Defining An “Asian F” In My Family

if you haven’t heard of the term “Asian F”, let me give you the background. If you’re familiar with the show Glee, there’s a part during one of the episodes when one of the young men (an Asian) walks into Glee practice to inform his group that he could no longer be a part of the group. The reason? His father said he had to quit Glee club since he got a 99 on one of his tests.

When I heard that I laughed because it resonated with how I was brought up. Every time I got a grade below 95, the next question my parents would ask was, “what happened?”. Throughout the years I was in school, I was conditioned to always strive for a 100, if not close to it. Each time I got a lesser grade, my mother would lift one of her eyebrows and ask, “what happened?”. It was not enough that I got a 95 or that I got the highest grade, I didn’t get 100.

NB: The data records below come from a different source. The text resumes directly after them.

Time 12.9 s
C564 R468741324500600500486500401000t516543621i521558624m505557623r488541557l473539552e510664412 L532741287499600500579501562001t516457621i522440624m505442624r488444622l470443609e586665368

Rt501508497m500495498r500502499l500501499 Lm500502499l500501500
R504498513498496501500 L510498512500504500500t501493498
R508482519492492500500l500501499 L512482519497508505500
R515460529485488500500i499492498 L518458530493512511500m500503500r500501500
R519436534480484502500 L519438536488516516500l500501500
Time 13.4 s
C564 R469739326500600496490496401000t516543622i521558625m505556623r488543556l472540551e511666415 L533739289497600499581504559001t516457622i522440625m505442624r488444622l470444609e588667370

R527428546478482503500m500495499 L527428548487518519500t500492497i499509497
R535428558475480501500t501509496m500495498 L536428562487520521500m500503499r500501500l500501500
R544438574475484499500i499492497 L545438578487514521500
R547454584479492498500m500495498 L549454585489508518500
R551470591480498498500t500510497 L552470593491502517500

According to my parents, unless I got a 100 on any test or quiz, I didn’t do my best. It may be the Asian mentality of striving for excellence because anything short of that could only lead to unhappiness. My Mom believed that if you always came out number one, there was a nothing you couldn’t do or be. Excellence meant prosperity and financial stability in the future, but it didn’t mesh with reality.

Flash forward to the present and when my daughter came home to tell me that she had received an 92 on her quiz, I gave her the same look my mother gave me and said, “what happened?”. It didn’t dawn on me until I saw Shaina’s crestfallen face that I had done the same thing my mother used to do with me, belittle her accomplishment. All my daughter wanted was to share her accomplishment and with two words, I ruined the moment for her.

There was no excuse for my response and saying that it had been my mother channeling her standards on me was not entirely true nor fair to her. I am familiar with so many families who push their kids to be the best, especially within my family. Having a sister who is a dietician and another sister who is a nuclear physicist, I felt the pressure to be as successful as them. While I didn’t become a doctor or lawyer, I did pretty well for someone who followed her dream of becoming a writer, even if it meant not being as financially successful as my siblings.

Recently, when we got together with the family, Shaina witnessed how each one of us still had that Tiger Mom mentality, to some degree. Our children do get pushed to strive for excellence, but they also have lives outside of school. At this get together, Shaina understood how my sisters and I had differing levels of being a Tiger Mom. I don’t call myself one, but the cultural and familial expectations sometimes do get the best of us. I don’t believe that I’m a Tiger Mom, but I will concede that I want my daughter to strive for excellence, but on her terms, not mine. I can’t say that I won’t slip into the “Asian F” mentality now and then, but at least I know that it’s not a permanent condition, just old tapes that need to be worn down by common sense. That’s my take on this, what’s yours?